Great to hear everything is scaling! On the idea of porting over to JAX, I will avoid that at all costs just from a maintenance standpoint. Hoping that perhaps HF accelerate would make the jump over to TPU possible. Not really sure where that sits on their roadmap though. Perhaps I'll look into next week if I find some time.

Mut1nyJD commented 1 year ago

I think latent diffusion you always run into the problem with the codebook which is already limited so there will be a barrier on the quality as the codebook can only hold that much visual information also I don't think a learned quantized encoder is actually the best encoder for images and google's approach looking into using DCT is valid as DCT has been shown to be a very very successful encoder/decoder in the image/video space and you don't need that extra training step which you also have to train on a significant dataset to get a broad codebook.

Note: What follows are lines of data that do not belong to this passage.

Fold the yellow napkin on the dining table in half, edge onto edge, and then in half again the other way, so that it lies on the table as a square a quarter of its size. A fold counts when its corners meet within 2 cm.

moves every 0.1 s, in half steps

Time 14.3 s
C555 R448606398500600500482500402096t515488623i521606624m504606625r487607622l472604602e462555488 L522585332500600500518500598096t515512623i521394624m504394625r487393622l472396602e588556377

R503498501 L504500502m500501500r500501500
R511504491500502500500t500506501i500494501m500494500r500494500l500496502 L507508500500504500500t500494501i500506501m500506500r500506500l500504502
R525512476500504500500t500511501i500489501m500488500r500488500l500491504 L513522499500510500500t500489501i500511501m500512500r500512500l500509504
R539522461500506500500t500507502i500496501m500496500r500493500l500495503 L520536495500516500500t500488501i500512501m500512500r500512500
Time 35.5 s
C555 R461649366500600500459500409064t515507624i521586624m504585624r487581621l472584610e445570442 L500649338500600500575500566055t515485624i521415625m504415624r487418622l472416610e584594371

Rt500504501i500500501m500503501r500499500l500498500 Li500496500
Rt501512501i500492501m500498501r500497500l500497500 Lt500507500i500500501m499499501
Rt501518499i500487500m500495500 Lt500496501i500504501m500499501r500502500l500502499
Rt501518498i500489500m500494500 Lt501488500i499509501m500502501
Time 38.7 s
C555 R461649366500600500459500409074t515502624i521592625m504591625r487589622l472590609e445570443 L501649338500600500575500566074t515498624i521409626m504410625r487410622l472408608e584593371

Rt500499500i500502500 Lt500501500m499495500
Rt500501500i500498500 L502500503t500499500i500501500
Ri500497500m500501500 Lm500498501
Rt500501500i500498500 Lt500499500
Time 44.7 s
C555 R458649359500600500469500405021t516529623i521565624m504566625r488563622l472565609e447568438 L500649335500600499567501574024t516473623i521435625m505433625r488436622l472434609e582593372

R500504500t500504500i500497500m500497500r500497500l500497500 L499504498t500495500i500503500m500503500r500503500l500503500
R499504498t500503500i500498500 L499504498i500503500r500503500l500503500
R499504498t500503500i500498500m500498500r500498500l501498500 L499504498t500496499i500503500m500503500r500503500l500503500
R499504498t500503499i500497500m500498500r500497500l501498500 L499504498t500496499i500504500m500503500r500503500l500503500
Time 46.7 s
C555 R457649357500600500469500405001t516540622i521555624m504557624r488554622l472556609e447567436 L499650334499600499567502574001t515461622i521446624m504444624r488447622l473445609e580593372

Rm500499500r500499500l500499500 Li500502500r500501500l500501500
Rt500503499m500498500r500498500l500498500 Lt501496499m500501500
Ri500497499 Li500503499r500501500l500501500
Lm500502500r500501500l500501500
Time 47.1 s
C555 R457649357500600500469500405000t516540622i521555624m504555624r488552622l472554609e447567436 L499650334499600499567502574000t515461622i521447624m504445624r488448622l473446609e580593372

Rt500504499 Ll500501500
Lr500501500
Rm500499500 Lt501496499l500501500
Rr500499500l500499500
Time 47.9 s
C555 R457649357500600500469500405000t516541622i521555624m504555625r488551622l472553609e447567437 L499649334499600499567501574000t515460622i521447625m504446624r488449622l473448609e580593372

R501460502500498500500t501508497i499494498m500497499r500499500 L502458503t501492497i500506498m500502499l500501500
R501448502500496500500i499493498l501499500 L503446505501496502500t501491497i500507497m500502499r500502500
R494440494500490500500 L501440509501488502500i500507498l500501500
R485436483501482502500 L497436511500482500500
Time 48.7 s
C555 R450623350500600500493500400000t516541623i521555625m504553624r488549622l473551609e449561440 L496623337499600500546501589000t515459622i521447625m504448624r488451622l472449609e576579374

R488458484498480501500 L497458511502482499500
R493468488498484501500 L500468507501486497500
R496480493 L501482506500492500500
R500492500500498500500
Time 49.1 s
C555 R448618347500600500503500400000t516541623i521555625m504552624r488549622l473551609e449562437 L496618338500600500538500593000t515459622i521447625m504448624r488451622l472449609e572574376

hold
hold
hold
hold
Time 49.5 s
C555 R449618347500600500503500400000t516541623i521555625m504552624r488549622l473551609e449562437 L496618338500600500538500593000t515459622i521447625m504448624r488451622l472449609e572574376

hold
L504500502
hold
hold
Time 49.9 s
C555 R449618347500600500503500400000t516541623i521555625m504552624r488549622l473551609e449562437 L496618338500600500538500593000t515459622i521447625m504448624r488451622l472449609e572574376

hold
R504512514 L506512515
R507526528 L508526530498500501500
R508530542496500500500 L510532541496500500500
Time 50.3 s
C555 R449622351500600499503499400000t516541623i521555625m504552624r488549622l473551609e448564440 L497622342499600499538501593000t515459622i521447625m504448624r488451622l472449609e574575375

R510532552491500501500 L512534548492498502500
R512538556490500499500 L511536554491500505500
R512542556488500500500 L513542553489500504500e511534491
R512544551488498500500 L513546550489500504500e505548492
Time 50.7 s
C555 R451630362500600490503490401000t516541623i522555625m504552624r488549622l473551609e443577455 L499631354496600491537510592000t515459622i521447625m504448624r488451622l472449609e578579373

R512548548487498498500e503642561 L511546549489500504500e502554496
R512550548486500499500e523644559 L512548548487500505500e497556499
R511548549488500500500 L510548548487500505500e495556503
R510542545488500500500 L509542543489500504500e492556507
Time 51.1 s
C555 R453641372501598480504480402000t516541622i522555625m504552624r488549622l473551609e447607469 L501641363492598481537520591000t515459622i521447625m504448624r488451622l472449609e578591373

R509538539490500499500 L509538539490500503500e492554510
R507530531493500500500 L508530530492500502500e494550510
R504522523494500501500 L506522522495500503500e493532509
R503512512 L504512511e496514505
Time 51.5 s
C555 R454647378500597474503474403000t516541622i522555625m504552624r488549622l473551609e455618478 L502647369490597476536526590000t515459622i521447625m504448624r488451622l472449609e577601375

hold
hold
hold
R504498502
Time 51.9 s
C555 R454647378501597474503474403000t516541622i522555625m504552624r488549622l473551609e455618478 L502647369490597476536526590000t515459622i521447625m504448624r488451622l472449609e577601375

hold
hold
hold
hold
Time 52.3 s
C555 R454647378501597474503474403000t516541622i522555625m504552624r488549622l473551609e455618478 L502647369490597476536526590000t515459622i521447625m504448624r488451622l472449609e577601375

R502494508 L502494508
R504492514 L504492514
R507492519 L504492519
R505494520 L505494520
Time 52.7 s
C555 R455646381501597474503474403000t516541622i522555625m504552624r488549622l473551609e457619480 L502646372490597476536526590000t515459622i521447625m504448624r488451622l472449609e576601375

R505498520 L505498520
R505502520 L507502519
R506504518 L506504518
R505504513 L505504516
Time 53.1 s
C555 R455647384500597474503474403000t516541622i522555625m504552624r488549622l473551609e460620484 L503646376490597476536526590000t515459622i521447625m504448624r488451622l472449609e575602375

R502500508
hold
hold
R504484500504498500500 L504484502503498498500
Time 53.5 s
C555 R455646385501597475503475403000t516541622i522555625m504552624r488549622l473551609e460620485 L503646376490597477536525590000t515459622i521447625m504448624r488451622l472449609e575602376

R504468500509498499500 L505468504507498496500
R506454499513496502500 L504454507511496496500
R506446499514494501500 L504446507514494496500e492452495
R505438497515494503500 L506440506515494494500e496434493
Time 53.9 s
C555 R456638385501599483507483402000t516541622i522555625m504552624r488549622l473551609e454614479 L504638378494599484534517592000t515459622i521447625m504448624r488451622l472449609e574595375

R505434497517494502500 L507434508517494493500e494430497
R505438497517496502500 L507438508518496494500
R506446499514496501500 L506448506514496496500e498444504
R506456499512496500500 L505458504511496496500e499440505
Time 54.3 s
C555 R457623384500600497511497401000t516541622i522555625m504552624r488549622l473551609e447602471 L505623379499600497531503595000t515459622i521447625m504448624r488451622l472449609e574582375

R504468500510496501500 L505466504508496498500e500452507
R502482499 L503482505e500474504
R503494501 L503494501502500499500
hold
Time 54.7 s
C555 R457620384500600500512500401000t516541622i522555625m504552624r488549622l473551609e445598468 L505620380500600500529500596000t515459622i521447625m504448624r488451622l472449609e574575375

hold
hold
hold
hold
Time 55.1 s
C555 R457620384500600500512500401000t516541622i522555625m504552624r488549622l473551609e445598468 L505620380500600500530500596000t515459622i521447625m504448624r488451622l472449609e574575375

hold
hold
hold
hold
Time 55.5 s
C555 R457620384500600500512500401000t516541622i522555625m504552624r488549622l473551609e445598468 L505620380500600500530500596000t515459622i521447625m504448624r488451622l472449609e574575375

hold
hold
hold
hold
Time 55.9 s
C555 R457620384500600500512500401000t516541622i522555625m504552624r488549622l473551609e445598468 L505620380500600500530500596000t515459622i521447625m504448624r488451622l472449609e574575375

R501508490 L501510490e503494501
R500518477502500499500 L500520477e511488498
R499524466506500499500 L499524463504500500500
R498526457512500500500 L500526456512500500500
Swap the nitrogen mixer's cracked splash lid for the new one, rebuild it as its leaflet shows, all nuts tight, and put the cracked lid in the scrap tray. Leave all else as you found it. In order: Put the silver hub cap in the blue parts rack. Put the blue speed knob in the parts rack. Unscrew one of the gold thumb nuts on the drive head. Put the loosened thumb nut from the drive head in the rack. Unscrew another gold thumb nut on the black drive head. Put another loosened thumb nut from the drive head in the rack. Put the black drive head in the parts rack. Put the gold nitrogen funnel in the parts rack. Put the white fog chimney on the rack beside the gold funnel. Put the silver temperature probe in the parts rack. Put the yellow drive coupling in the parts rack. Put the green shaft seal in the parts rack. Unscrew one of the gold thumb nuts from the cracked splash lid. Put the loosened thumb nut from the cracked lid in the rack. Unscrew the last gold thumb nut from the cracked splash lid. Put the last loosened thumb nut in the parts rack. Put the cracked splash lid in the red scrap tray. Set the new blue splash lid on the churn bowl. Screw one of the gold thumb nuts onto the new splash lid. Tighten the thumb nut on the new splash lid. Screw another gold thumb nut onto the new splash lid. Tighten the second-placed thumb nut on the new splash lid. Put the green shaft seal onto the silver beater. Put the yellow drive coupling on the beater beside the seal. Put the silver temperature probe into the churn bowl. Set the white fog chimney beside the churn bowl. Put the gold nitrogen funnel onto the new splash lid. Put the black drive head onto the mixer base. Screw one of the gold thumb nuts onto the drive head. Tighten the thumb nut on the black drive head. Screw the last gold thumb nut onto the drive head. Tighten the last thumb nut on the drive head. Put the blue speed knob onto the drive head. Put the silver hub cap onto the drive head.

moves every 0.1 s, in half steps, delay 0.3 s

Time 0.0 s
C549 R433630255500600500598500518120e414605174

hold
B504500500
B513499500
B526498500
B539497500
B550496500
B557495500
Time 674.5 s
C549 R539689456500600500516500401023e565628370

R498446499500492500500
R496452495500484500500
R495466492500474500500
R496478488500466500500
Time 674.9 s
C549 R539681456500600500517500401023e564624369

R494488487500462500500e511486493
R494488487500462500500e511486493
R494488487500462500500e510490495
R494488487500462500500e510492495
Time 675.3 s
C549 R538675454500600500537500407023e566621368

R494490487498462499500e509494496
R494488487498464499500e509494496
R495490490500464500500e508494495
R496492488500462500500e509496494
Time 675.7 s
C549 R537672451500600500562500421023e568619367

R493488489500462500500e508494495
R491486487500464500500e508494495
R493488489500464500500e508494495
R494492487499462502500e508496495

I have the hunch that Imagegen is actually superior to Latent Diffusion as used in Stable Diffusion and definitely superior to DALLE-2

lucidrains commented 1 year ago

@Mut1nyJD yea, i'll chip away at https://github.com/lucidrains/transframer-pytorch and hopefully get some nice reusable functions and modules for DCT so we can further exploration there

xiankgx commented 1 year ago

I think latent diffusion you always run into the problem with the codebook which is already limited so there will be a barrier on the quality as the codebook can only hold that much visual information also I don't think a learned quantized encoder is actually the best encoder for images and google's approach looking into using DCT is valid as DCT has been shown to be a very very successful encoder/decoder in the image/video space and you don't need that extra training step which you also have to train on a significant dataset to get a broad codebook.

I have the hunch that Imagegen is actually superior to Latent Diffusion as used in Stable Diffusion and definitely superior to DALLE-2

You have a good point with the DCT. But latent diffusion is a broad concept, not necessary just VQVAE or VQGAN. It could just be a standard VAE as is with stable fusion right now. Or it can be an autoencoder with DCT layers.